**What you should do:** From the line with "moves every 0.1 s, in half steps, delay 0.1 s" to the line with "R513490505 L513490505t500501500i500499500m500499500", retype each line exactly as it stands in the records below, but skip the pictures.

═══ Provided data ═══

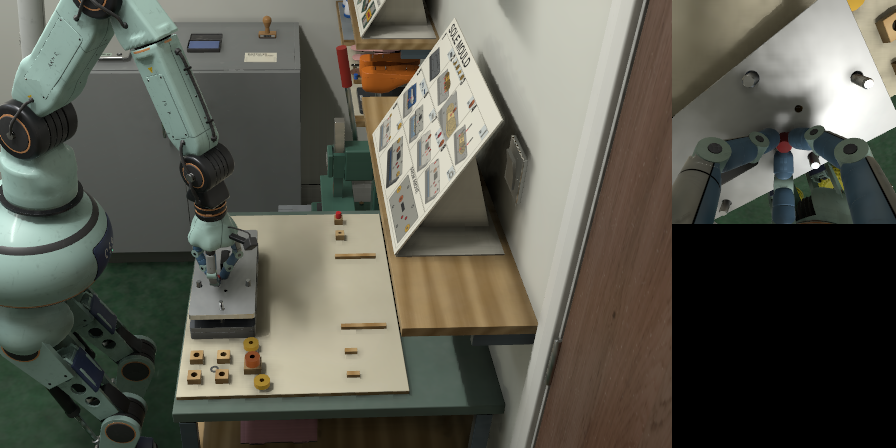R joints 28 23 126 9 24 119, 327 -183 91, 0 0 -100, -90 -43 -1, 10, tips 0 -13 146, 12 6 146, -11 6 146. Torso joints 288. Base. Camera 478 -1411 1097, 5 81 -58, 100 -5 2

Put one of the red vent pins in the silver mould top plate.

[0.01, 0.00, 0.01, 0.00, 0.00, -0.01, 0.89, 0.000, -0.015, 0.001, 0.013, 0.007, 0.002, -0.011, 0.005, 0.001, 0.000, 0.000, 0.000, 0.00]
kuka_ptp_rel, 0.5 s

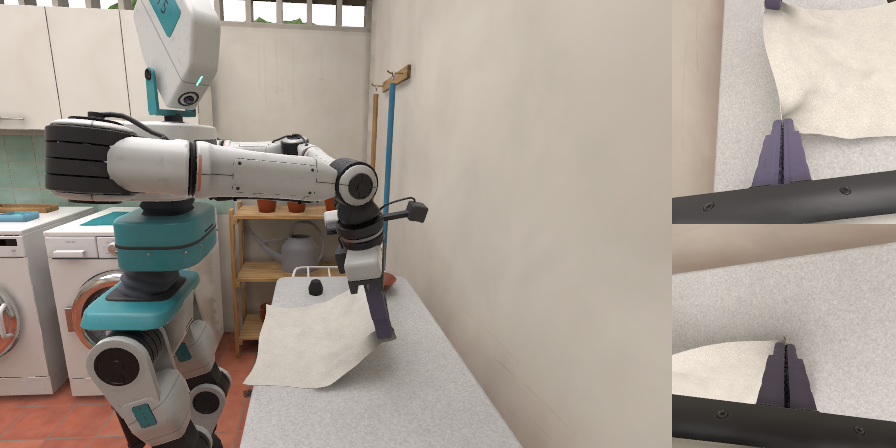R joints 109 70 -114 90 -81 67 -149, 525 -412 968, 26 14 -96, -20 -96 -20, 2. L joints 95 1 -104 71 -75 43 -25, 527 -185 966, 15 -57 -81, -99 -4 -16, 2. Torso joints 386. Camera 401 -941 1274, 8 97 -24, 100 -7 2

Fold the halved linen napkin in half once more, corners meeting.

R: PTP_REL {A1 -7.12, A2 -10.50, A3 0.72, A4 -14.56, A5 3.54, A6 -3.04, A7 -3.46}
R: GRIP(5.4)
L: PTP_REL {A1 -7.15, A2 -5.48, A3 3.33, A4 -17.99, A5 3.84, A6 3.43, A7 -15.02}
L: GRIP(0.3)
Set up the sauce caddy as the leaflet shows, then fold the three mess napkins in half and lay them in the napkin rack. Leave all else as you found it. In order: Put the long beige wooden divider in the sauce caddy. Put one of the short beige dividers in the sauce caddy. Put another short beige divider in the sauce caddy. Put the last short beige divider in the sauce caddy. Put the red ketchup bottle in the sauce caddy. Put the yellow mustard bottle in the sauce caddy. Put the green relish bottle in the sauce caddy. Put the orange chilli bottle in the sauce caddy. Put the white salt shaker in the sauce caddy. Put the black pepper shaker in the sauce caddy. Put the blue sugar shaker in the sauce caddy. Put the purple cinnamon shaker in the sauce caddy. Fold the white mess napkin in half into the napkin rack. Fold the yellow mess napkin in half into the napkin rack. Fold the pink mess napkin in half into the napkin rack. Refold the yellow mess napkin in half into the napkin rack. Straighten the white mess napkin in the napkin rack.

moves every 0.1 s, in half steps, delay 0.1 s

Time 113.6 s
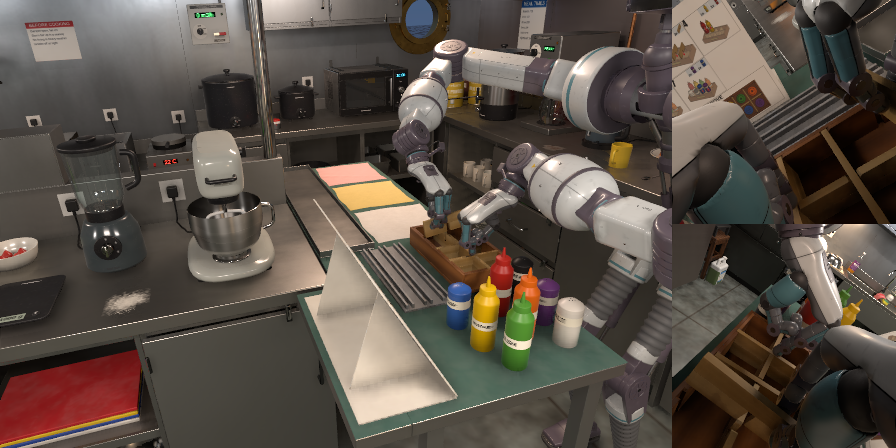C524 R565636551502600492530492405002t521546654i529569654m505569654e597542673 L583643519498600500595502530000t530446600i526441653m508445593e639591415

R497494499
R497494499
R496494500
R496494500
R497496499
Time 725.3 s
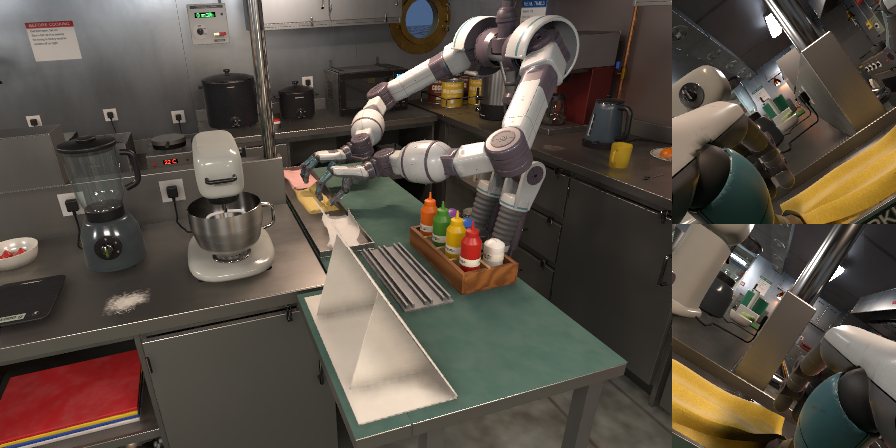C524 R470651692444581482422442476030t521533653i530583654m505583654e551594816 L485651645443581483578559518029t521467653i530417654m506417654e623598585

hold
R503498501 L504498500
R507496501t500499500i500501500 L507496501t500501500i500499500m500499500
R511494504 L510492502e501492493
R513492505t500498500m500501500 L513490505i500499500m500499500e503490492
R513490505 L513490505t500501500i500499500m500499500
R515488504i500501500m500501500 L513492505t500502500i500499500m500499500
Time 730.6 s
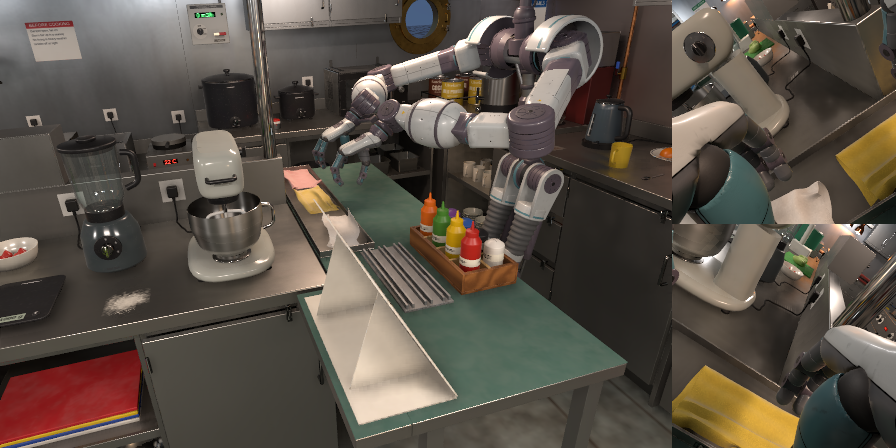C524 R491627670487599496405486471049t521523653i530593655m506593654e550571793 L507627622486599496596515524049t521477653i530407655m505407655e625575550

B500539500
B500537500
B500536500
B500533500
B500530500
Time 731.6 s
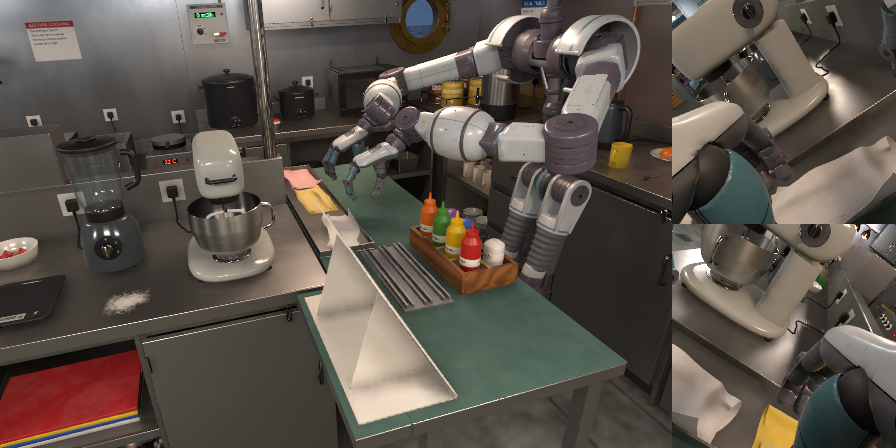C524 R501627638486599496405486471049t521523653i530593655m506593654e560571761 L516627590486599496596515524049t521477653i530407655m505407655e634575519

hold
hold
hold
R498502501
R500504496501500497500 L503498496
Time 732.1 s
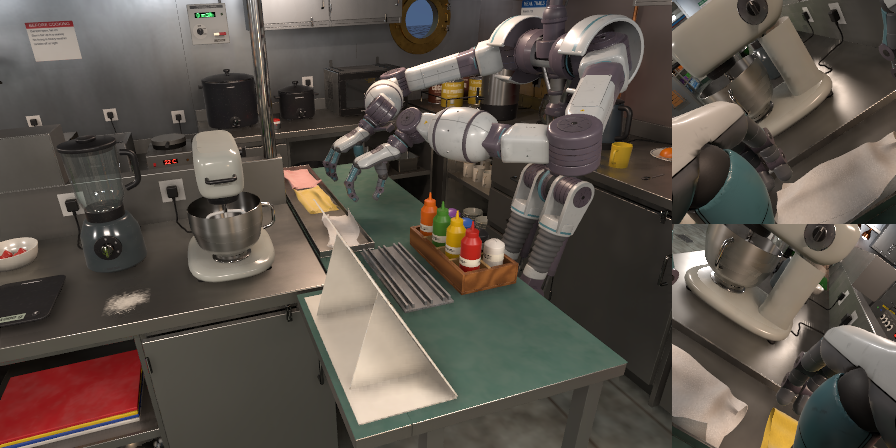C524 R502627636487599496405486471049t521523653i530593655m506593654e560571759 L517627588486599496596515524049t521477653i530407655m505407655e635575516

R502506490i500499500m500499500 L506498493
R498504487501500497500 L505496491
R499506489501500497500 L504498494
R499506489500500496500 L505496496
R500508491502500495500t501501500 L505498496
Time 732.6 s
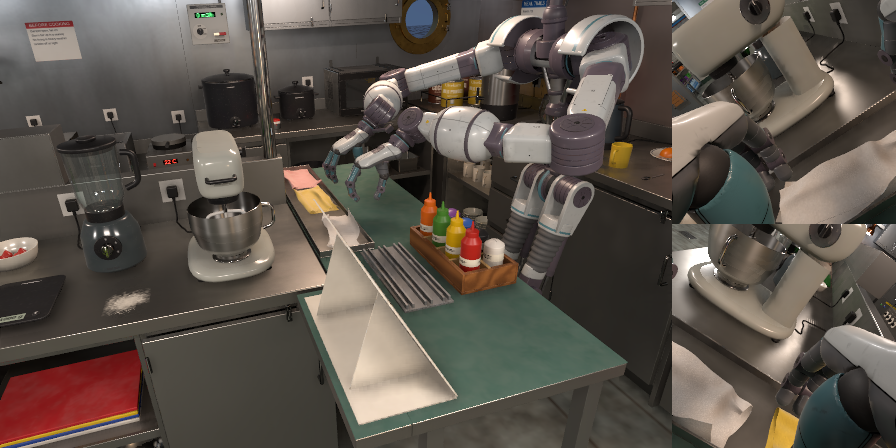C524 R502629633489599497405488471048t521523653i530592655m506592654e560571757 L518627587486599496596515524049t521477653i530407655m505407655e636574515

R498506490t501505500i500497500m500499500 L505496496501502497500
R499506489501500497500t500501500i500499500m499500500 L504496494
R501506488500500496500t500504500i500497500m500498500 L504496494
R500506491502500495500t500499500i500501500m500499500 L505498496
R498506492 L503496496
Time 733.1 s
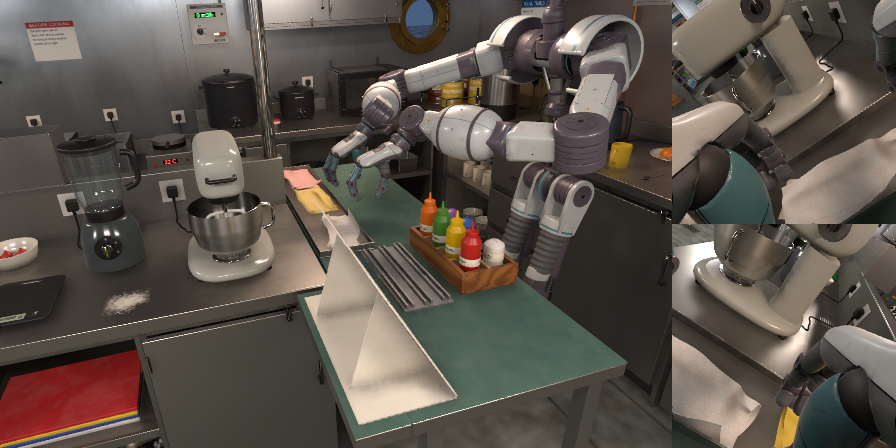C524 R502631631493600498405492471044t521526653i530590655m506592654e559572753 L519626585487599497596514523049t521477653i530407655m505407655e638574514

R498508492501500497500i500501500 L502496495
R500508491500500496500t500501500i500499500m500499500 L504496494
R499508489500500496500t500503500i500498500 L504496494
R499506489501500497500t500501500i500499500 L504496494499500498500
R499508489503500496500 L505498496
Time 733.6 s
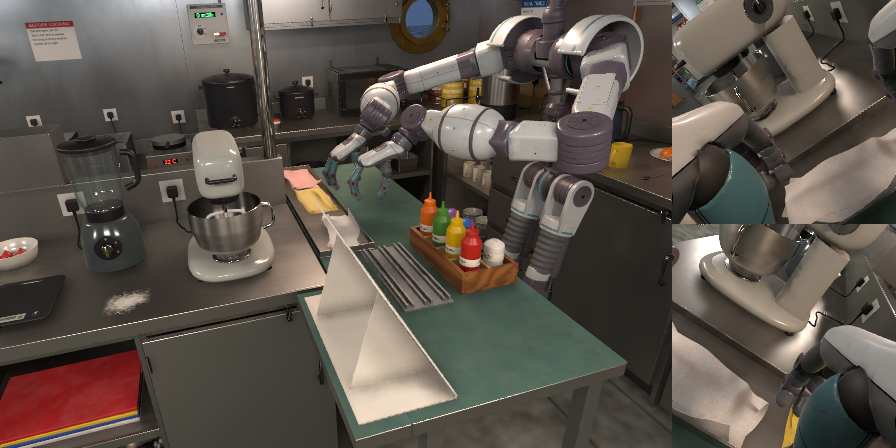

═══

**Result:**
moves every 0.1 s, in half steps, delay 0.1 s

Time 113.6 s
C524 R565636551502600492530492405002t521546654i529569654m505569654e597542673 L583643519498600500595502530000t530446600i526441653m508445593e639591415

R497494499
R497494499
R496494500
R496494500
R497496499
Time 725.3 s
C524 R470651692444581482422442476030t521533653i530583654m505583654e551594816 L485651645443581483578559518029t521467653i530417654m506417654e623598585

hold
R503498501 L504498500
R507496501t500499500i500501500 L507496501t500501500i500499500m500499500
R511494504 L510492502e501492493
R513492505t500498500m500501500 L513490505i500499500m500499500e503490492
R513490505 L513490505t500501500i500499500m500499500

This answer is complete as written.